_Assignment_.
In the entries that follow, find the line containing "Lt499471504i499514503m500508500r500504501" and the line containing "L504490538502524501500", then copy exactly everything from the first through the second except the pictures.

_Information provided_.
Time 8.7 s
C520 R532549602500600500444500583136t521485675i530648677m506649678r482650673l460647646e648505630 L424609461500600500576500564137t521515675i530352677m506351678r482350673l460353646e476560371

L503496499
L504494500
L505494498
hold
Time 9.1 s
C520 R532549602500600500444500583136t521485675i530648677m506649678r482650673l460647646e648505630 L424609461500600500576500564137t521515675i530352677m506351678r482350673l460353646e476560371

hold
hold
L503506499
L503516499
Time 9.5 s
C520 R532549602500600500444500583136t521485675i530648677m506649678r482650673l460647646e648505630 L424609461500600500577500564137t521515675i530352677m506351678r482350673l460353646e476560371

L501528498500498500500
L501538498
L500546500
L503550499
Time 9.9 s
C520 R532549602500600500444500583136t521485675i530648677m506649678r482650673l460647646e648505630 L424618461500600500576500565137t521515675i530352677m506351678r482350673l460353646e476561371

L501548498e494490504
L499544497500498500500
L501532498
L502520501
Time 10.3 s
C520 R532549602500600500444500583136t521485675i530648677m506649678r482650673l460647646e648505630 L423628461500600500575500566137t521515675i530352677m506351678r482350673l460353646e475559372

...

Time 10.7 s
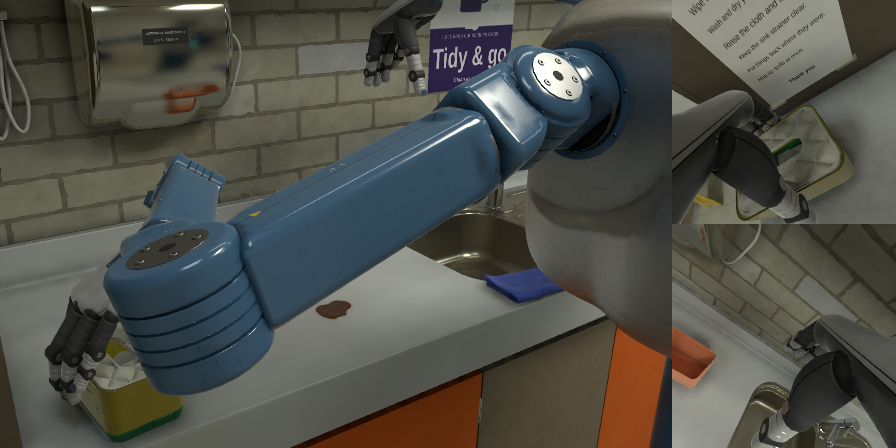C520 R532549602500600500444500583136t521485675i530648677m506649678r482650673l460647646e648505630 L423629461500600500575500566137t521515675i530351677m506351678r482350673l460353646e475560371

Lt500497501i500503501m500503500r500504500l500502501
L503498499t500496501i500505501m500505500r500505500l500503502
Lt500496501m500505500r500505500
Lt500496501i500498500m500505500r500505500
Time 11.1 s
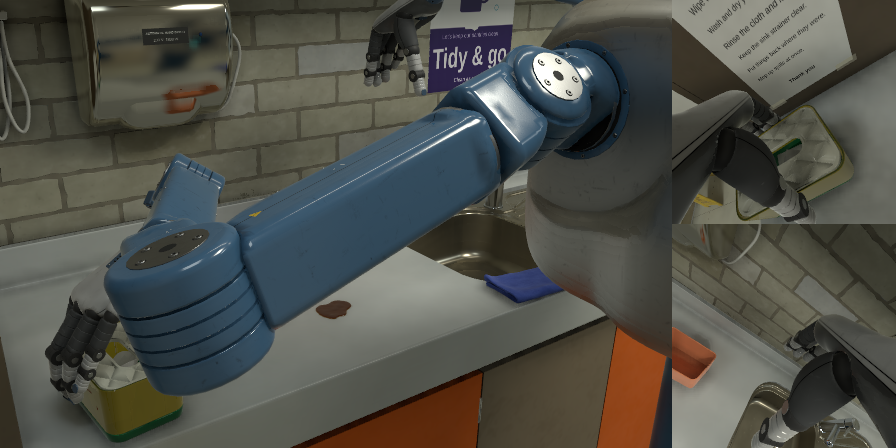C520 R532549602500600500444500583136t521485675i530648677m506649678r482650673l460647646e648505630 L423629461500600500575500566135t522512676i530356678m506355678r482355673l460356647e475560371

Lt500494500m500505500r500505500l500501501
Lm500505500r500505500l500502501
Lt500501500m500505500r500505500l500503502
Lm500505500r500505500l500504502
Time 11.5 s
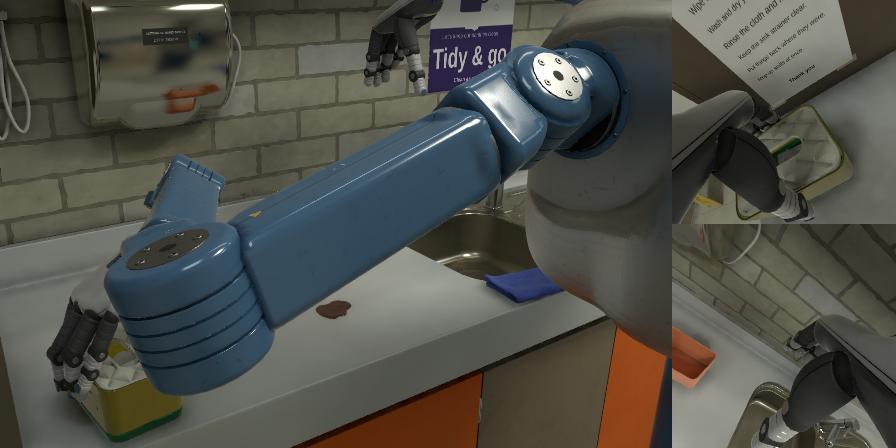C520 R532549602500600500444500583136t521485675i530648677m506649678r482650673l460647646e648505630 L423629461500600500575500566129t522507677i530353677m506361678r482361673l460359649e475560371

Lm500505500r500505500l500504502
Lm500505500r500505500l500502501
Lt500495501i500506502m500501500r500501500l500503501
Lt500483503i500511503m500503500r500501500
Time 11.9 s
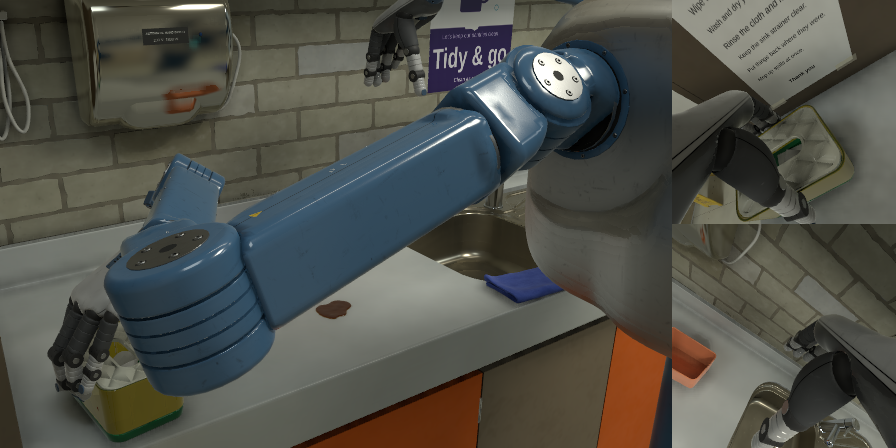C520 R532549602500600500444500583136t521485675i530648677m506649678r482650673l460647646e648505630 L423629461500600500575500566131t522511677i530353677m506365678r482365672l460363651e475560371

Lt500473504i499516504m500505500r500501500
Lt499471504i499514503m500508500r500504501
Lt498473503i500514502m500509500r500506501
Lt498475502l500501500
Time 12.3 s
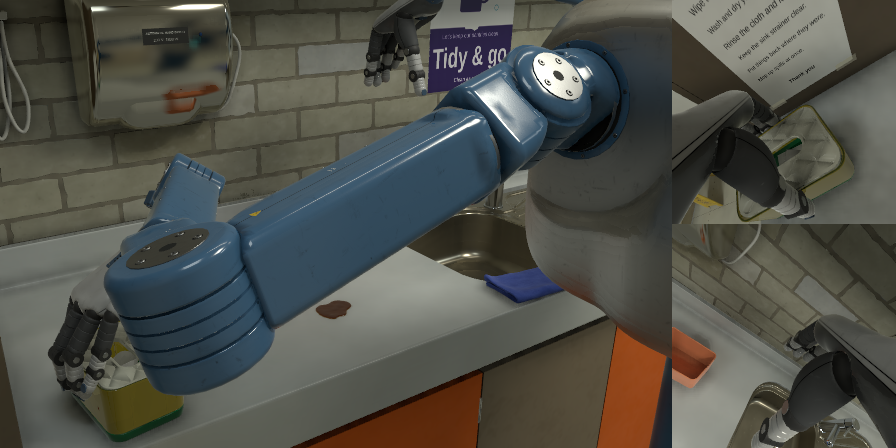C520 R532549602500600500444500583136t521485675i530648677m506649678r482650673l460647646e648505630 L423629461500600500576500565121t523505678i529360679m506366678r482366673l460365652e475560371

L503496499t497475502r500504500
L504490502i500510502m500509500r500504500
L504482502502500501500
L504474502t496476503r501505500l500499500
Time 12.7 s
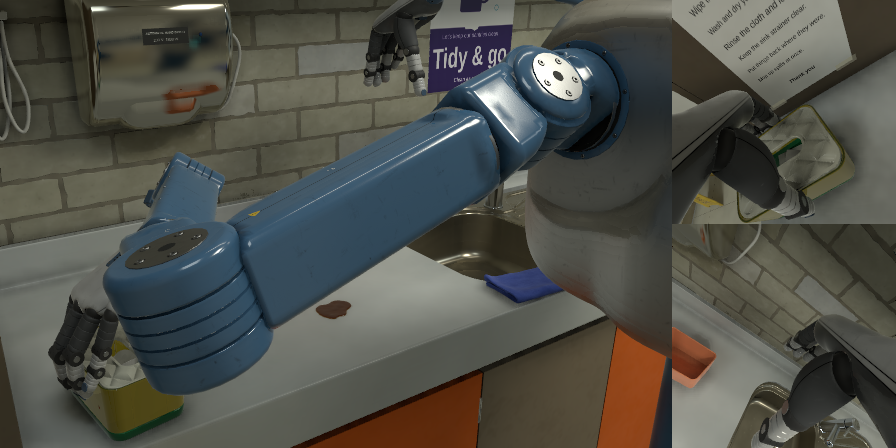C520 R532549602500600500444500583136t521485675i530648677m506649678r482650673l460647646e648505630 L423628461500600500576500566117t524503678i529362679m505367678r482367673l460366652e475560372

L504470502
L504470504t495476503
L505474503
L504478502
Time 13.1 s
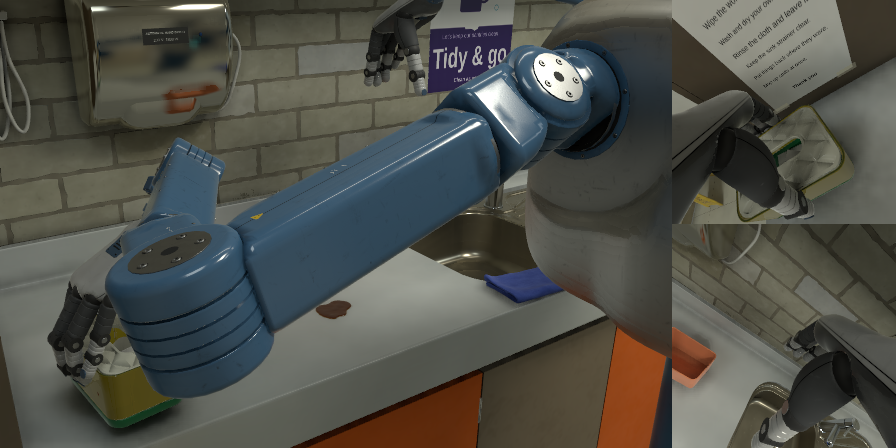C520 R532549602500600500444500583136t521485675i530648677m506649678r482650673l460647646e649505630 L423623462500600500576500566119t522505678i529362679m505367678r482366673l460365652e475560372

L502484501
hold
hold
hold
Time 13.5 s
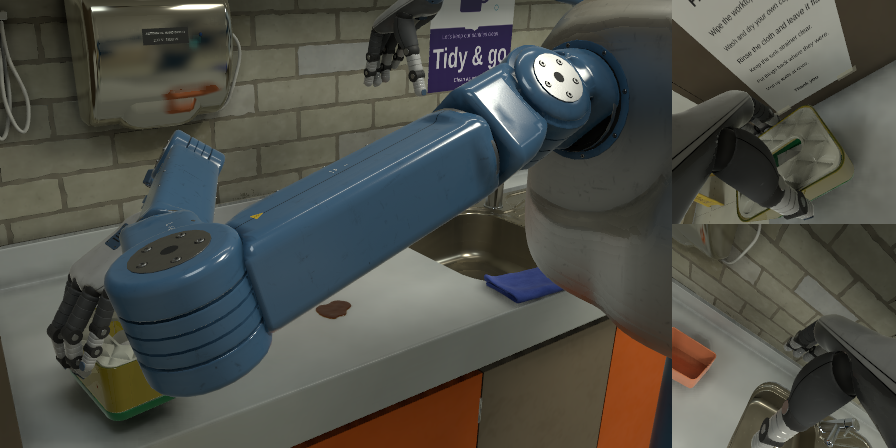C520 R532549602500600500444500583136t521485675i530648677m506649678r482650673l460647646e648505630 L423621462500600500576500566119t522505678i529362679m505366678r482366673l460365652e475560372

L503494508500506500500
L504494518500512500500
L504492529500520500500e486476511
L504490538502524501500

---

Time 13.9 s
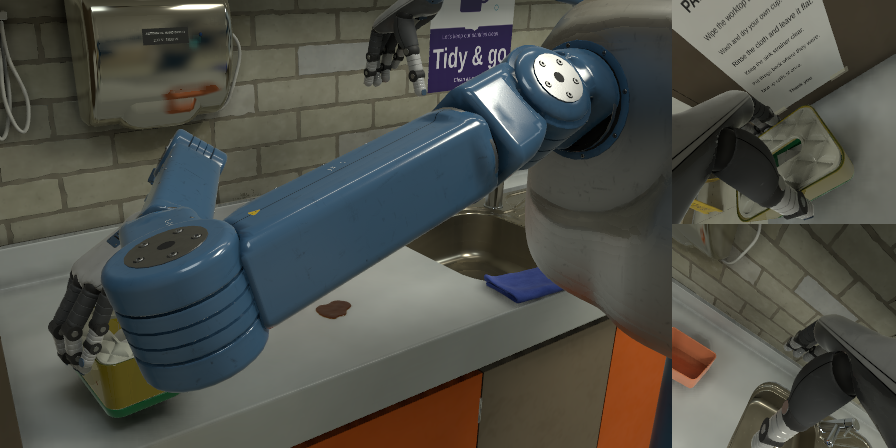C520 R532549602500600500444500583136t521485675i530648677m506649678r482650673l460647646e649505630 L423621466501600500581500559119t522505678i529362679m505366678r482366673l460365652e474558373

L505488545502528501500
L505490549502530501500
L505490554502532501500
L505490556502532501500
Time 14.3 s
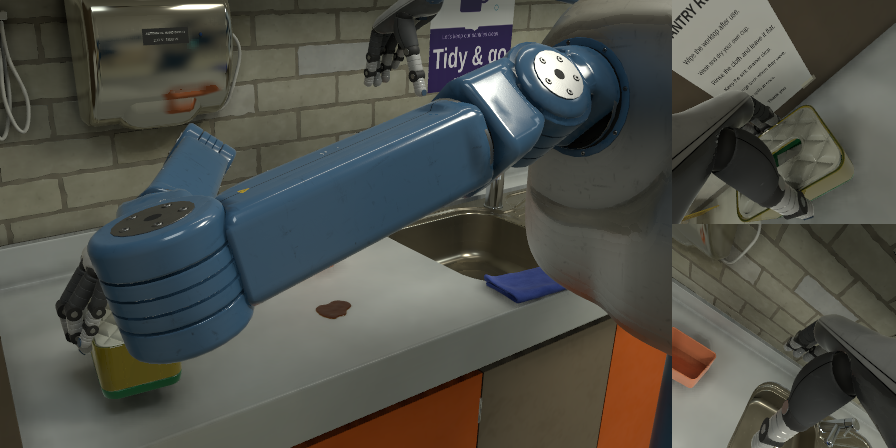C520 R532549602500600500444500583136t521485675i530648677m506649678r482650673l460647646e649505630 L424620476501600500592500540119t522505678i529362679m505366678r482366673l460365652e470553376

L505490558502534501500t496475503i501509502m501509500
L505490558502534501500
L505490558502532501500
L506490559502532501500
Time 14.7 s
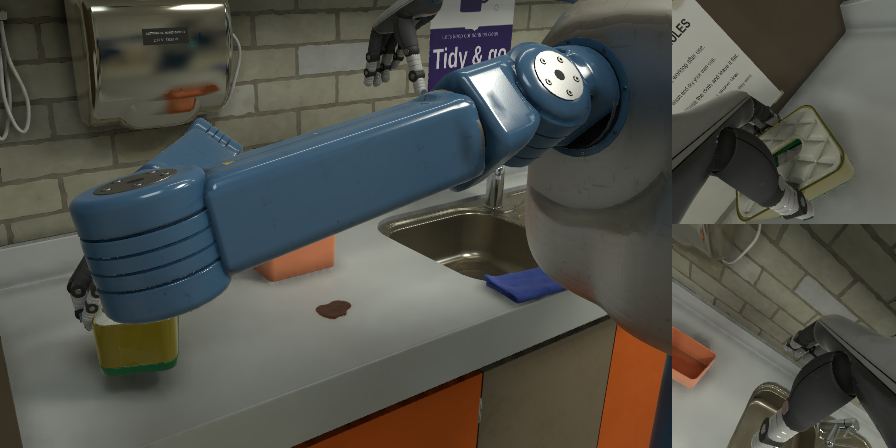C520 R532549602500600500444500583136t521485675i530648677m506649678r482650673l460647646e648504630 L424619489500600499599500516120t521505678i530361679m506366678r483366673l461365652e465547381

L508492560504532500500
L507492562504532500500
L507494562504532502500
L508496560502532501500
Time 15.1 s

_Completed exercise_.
Lt499471504i499514503m500508500r500504501
Lt498473503i500514502m500509500r500506501
Lt498475502l500501500
Time 12.3 s
C520 R532549602500600500444500583136t521485675i530648677m506649678r482650673l460647646e648505630 L423629461500600500576500565121t523505678i529360679m506366678r482366673l460365652e475560371

L503496499t497475502r500504500
L504490502i500510502m500509500r500504500
L504482502502500501500
L504474502t496476503r501505500l500499500
Time 12.7 s
C520 R532549602500600500444500583136t521485675i530648677m506649678r482650673l460647646e648505630 L423628461500600500576500566117t524503678i529362679m505367678r482367673l460366652e475560372

L504470502
L504470504t495476503
L505474503
L504478502
Time 13.1 s
C520 R532549602500600500444500583136t521485675i530648677m506649678r482650673l460647646e649505630 L423623462500600500576500566119t522505678i529362679m505367678r482366673l460365652e475560372

L502484501
hold
hold
hold
Time 13.5 s
C520 R532549602500600500444500583136t521485675i530648677m506649678r482650673l460647646e648505630 L423621462500600500576500566119t522505678i529362679m505366678r482366673l460365652e475560372

L503494508500506500500
L504494518500512500500
L504492529500520500500e486476511
L504490538502524501500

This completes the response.